I’ve been watching the oil market for the last several weeks with great unease. Over the last few days it seemed to be stalling out at $115.oo/barrel. To my delight today it fell below $100.00/barrel!
Later I found out that oil fell because of all the bad economic news. Consumer confidence and spending is down, unemployment claims are up. So, all of a sudden the traders felt like they didn’t want to hang on to their oil futures any more.
Well, I think there is more to the story here. No one in their right mind could believe that economic activity was supporting oil at current levels. All this falderol about the emerging economies and heightened demand pushing the market was just a smoke screen. The true problem is our dollar and it’s weakness. Investors were fleeing our dollar and putting the money into commodities. But what seems safe one day looks risky on another.
Commodities maintain their value only under strong demand. But worldwide there is still a slump. When the largest economy (STILL THE U.S.) reports bad economic indicators all the emerging markets in the world don’t make up for it.

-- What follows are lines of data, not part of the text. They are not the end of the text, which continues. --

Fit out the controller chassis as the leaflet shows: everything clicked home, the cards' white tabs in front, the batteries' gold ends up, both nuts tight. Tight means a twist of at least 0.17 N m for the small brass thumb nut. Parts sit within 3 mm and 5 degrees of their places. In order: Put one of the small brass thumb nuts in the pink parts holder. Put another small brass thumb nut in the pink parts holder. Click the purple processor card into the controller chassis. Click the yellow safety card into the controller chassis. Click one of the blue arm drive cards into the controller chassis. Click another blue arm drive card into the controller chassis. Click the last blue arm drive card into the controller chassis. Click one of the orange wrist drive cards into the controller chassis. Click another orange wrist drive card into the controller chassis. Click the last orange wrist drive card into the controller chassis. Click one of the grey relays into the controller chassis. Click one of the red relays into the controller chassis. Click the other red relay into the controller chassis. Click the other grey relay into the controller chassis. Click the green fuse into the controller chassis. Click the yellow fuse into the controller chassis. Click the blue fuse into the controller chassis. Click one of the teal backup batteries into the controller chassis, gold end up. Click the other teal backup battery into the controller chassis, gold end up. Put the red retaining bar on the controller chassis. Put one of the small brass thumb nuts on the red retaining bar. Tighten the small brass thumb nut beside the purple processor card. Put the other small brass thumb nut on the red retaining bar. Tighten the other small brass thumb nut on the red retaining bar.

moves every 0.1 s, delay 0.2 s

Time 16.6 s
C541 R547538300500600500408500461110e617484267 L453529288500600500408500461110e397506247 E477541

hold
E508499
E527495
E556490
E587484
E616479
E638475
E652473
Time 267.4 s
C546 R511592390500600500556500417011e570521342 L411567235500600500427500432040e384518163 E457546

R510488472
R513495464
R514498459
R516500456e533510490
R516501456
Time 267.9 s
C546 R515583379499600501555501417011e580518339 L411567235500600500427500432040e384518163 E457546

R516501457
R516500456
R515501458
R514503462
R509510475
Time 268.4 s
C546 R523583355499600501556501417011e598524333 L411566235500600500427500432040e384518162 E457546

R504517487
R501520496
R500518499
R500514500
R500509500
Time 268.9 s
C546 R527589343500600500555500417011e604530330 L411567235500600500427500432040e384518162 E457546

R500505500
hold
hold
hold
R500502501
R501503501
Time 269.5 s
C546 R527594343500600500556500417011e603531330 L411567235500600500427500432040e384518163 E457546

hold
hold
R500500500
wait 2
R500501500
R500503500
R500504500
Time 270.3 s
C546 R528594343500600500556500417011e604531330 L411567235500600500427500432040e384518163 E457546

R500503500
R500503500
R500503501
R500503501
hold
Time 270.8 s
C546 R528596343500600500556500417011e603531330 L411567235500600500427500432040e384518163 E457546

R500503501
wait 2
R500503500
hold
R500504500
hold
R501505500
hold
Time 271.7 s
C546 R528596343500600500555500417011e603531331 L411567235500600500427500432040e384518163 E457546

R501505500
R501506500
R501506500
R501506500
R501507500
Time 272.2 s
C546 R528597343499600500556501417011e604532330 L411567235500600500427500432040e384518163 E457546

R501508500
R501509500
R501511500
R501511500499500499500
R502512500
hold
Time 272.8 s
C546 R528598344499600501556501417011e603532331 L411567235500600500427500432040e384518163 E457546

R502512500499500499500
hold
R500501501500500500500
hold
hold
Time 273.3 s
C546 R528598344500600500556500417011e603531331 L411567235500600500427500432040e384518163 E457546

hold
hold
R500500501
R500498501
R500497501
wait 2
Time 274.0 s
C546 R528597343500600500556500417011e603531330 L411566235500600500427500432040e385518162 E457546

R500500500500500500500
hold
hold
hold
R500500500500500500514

What would help the most is for our government to return to sane fiscal policy. Such a policy would allay fears of inflation. The dollar would once again become a reliable store of value. Investors wouldn’t frantically seek to dump dollars for whatever else looked better creating the kinds of bubbles in commodities we’ve seen.
There really is no better solution than for the federal government to drastically rein in spending, reduce the deficit and balance it’s budget. The economic health of THE WORLD depends on it.